An anderer Stelle beispielsweise weigert sich Dülffer, eine allzu glatte Linie zu ziehen von Kriegsbildern und Kriegserwartungen in Deutschland, aber auch anderswo in Europa, in den Jahren vor dem Ersten Weltkrieg und dem Kriegsbeginn 1914. Kriegserwartungen waren – auch in Deutschland und auch in der deutschen Diplomatie – nicht nur Kriegswünsche oder Kriegshoffnungen, Kriegsbilder waren nicht nur positiv, ja euphorisch, sondern oft auch skeptisch und furchtsam. Was hier an Ambivalenzen für die Vorkriegszeit zutage tritt, könne nicht ohne Auswirkung bleiben auf das Bild des "Augusterlebnisses" 1914, argumentiert Dülffer. Und in der Tat hat die jüngere Forschung hier wichtige Differenzierungen und Relativierungen vorgenommen, die Dülffers Thesen im Kern bestätigen und weiterführen. Kriegsbilder und Kriegserwartungen ganz anderer Art analysiert ein Aufsatz zum Protest gegen die westdeutsche Wiederbewaffnung und gegen die Ausrüstung der Bundeswehr mit atomaren Trägersystemen in den 1950er Jahren. Auch hier wird der Zusammenhang von internationaler Politik und innenpolitischen und innergesellschaftlichen Entwicklungen überdeutlich, nicht zuletzt in der Beurteilung des Antikommunismus und der Analyse seiner politischen Wirkung. Gemessen an seinen Zielen sei der Widerstand gegen die Wiederbewaffnung und die atomare Rüstung der Bundeswehr gescheitert, nicht aber im Hinblick auf die Herausbildung einer demokratisch-pluralistischen Protestkultur in der jungen Bundesrepublik.

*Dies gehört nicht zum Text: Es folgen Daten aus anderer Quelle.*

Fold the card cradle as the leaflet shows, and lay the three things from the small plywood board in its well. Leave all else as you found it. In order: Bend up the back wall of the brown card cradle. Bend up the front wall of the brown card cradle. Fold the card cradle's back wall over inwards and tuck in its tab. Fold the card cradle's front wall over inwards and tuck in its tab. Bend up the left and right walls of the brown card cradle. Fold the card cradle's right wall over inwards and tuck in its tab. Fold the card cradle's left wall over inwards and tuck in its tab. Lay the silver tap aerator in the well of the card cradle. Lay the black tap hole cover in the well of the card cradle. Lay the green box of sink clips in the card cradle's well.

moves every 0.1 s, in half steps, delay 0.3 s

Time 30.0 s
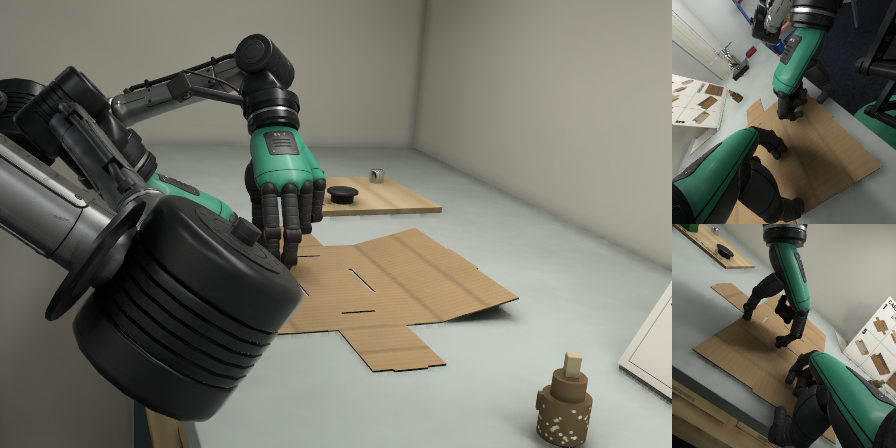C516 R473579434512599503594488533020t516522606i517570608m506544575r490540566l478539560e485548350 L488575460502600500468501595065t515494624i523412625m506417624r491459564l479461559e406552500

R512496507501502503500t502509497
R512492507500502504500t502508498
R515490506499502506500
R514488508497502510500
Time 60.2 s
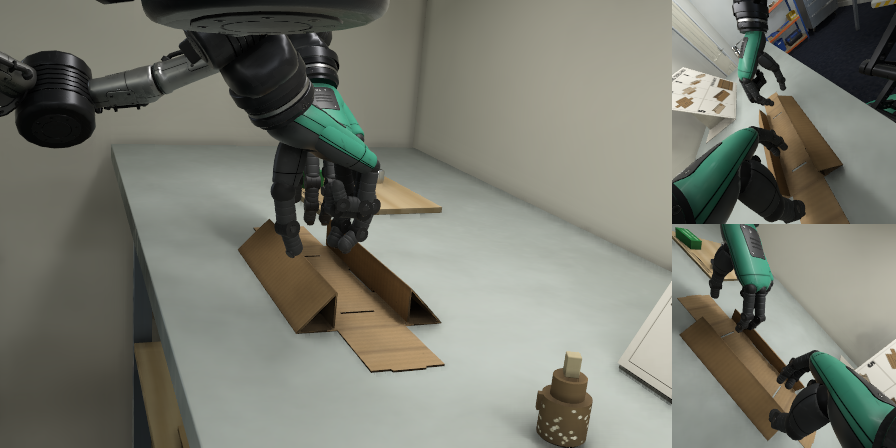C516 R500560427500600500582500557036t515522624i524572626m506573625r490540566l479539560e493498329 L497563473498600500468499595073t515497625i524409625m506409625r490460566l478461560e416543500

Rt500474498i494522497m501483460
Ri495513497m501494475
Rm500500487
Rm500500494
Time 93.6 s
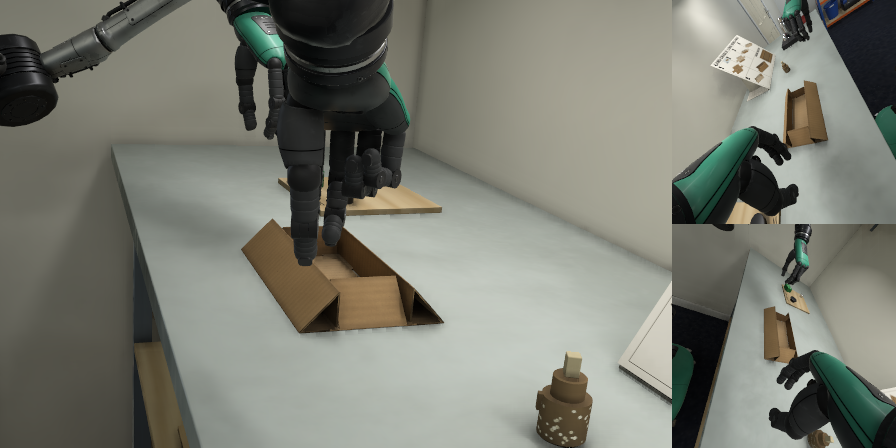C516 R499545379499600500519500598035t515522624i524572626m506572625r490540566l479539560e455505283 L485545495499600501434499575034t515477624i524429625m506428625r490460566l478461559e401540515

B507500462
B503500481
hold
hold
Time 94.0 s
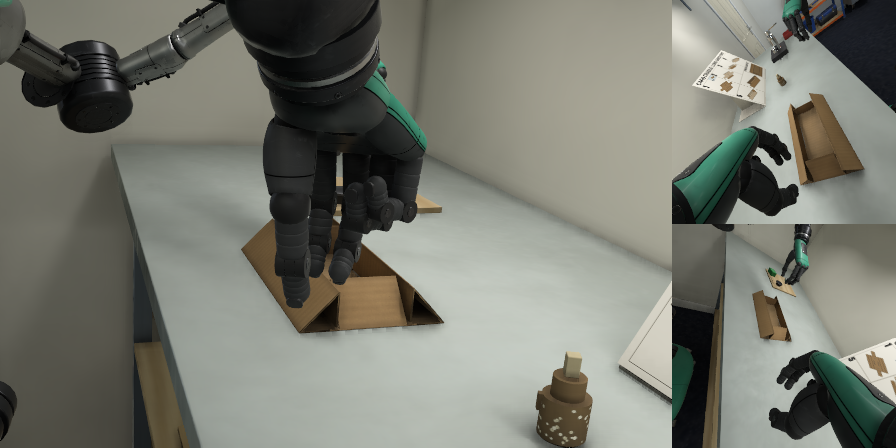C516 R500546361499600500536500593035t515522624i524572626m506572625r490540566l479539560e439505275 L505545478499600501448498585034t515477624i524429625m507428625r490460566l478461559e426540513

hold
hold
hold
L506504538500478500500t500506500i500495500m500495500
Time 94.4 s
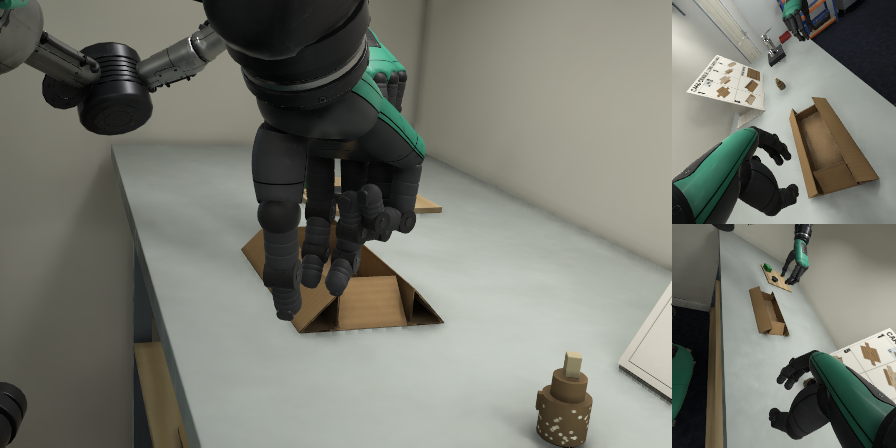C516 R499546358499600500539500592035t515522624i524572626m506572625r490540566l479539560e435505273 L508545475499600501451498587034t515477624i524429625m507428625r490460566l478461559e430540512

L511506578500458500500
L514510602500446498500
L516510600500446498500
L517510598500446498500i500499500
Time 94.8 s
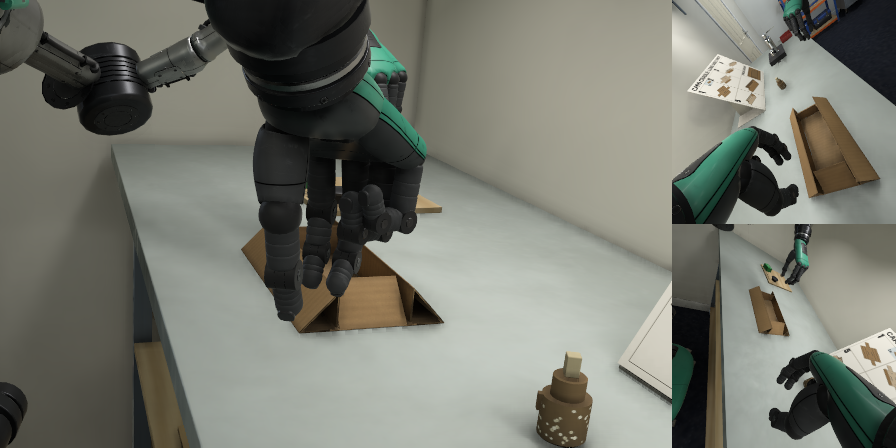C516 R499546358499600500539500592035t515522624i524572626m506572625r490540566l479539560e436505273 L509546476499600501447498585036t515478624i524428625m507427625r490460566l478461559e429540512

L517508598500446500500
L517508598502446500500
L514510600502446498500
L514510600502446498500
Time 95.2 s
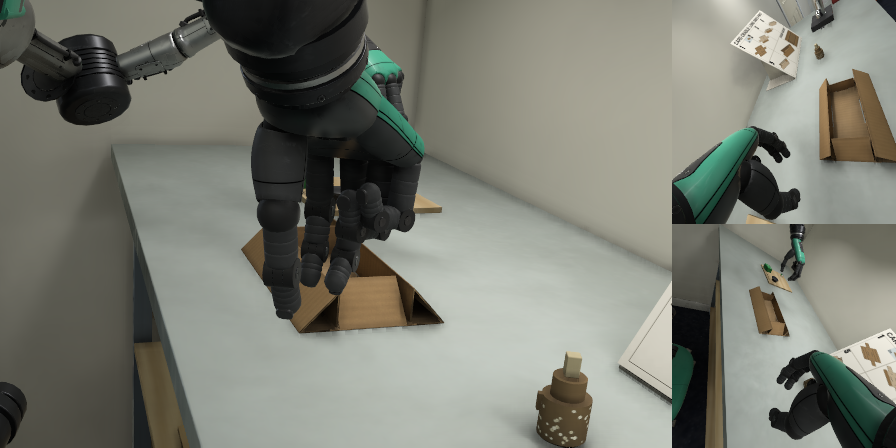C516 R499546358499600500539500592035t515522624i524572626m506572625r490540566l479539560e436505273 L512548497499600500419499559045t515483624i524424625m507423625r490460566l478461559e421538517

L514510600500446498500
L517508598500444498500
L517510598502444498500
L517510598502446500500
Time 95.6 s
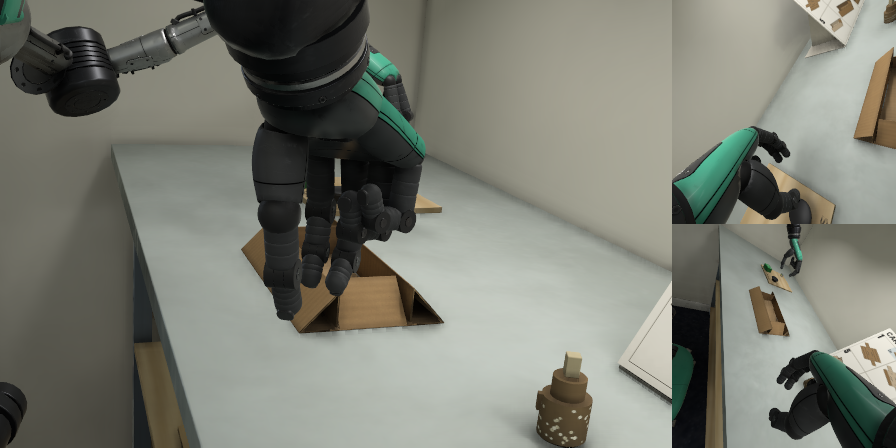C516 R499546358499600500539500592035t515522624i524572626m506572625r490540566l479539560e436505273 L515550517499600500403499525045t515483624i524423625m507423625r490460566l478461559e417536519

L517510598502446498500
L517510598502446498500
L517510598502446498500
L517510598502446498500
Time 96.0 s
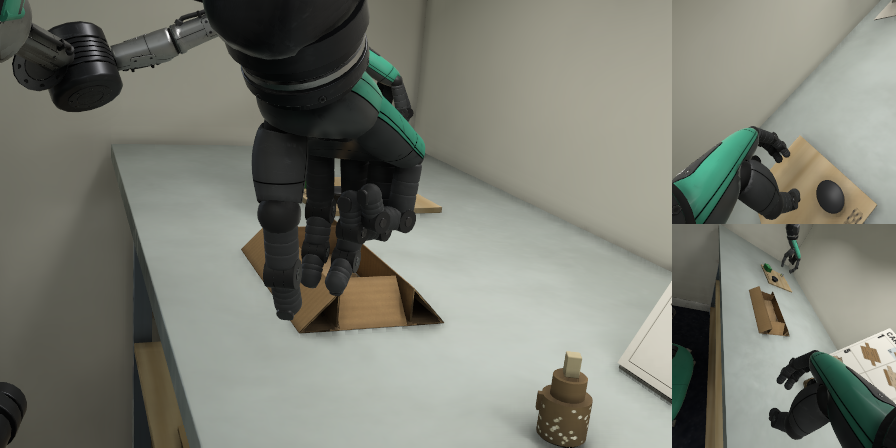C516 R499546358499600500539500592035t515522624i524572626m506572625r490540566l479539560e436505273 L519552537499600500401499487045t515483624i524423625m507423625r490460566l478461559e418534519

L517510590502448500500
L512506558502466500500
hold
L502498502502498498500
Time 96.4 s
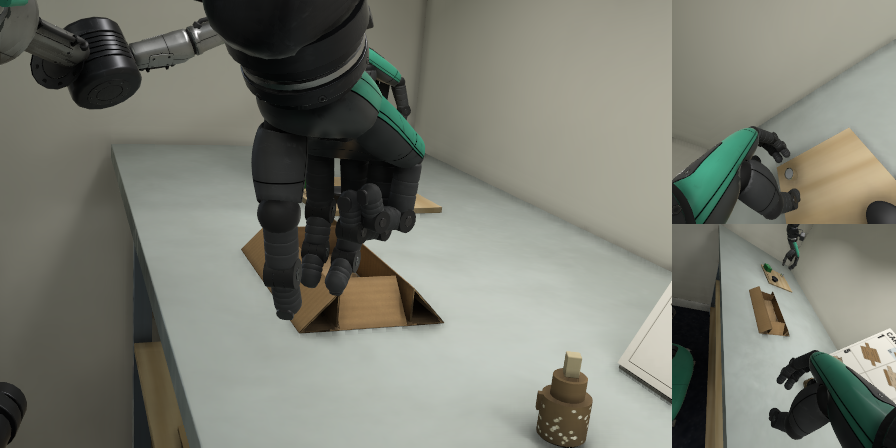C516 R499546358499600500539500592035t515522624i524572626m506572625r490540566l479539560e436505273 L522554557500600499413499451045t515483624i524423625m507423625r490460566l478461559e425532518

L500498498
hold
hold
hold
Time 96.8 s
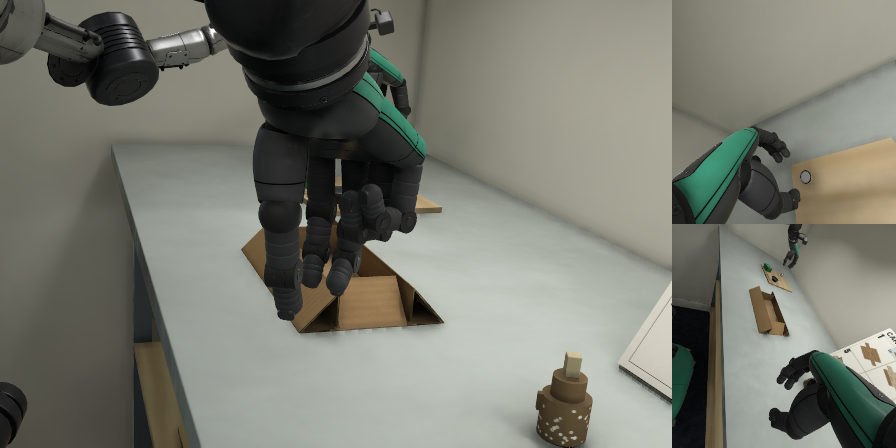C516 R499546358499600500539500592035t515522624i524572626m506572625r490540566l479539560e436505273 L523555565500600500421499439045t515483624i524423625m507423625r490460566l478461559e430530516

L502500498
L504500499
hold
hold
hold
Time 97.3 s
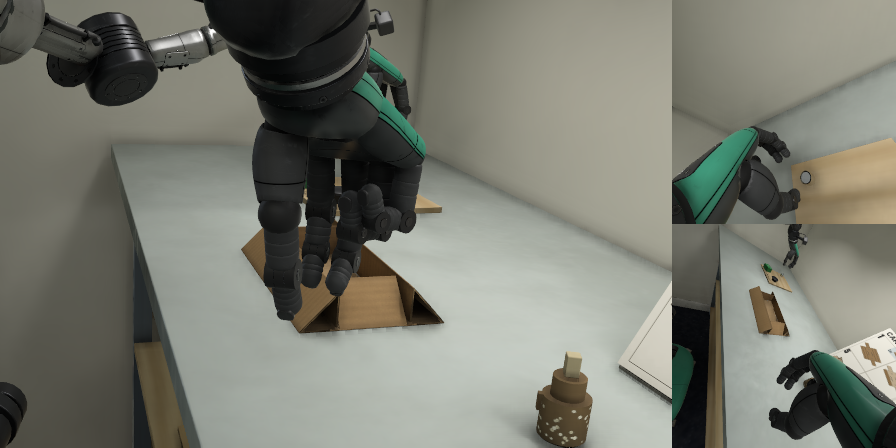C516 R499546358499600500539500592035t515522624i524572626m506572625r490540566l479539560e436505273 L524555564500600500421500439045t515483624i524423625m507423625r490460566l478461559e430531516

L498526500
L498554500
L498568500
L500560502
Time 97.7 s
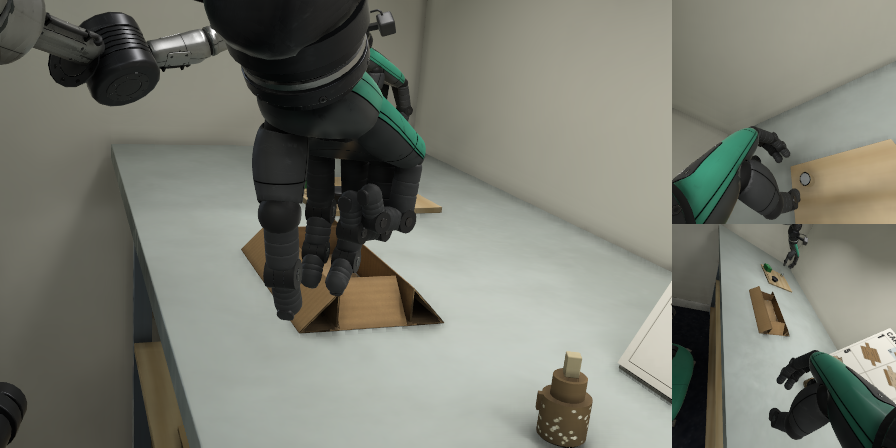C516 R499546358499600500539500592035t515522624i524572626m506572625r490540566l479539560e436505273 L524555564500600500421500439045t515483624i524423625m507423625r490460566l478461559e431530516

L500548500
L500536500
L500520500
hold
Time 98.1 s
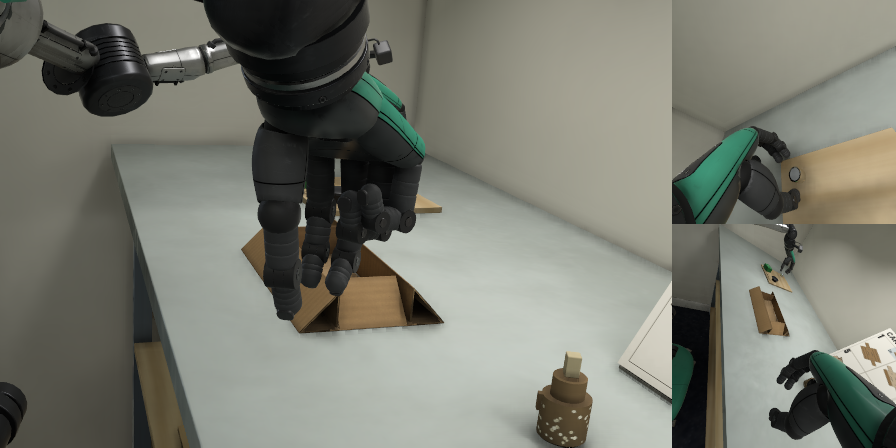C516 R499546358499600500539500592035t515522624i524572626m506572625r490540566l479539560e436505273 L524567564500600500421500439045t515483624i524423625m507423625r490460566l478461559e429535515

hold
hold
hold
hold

Es ist dieser weite Blick, der die in dem Band abgedruckten Aufsätze durchgängig charakterisiert, ein Blick, der an innerdisziplinären Schwellen und Barrieren (als Sichtblenden) nicht Halt macht, sondern diese bewusst überwindet und über sie hinaus schaut. Insofern können wir Dülffers Beiträge auch lesen als gelungene Beispiele für die Erweiterung und die Erneuerung der Geschichte der internationalen Beziehungen, die gegenwärtig allenthalben in Gang zu sein scheint, zumindest aber breit eingefordert und als Anspruch nicht wenigen Untersuchungen - zu Recht oder zu Unrecht - programmatisch vorangestellt wird. Gegen die thematische und methodische Beliebigkeit mancher Studien im Zeichen von Erneuerung und Erweiterung demonstrieren die vorliegenden Arbeiten souverän, wie man die historische Teildisziplin der internationalen Beziehungen modernisiert, ohne sie neu zu erfinden, und wie man sie erweitert, ohne dabei ins Ephemere oder Marginale abzurutschen. Das Bewusstsein für wesentliche Probleme und wichtige Fragen – Krieg und Frieden nicht zuletzt – und der daraus resultierende Mut zur Schwerpunktsetzung (thematisch, zeitlich, räumlich) leiten und strukturieren den Band, und jeder seiner Aufsätze enthält Impulse für künftige Forschungen.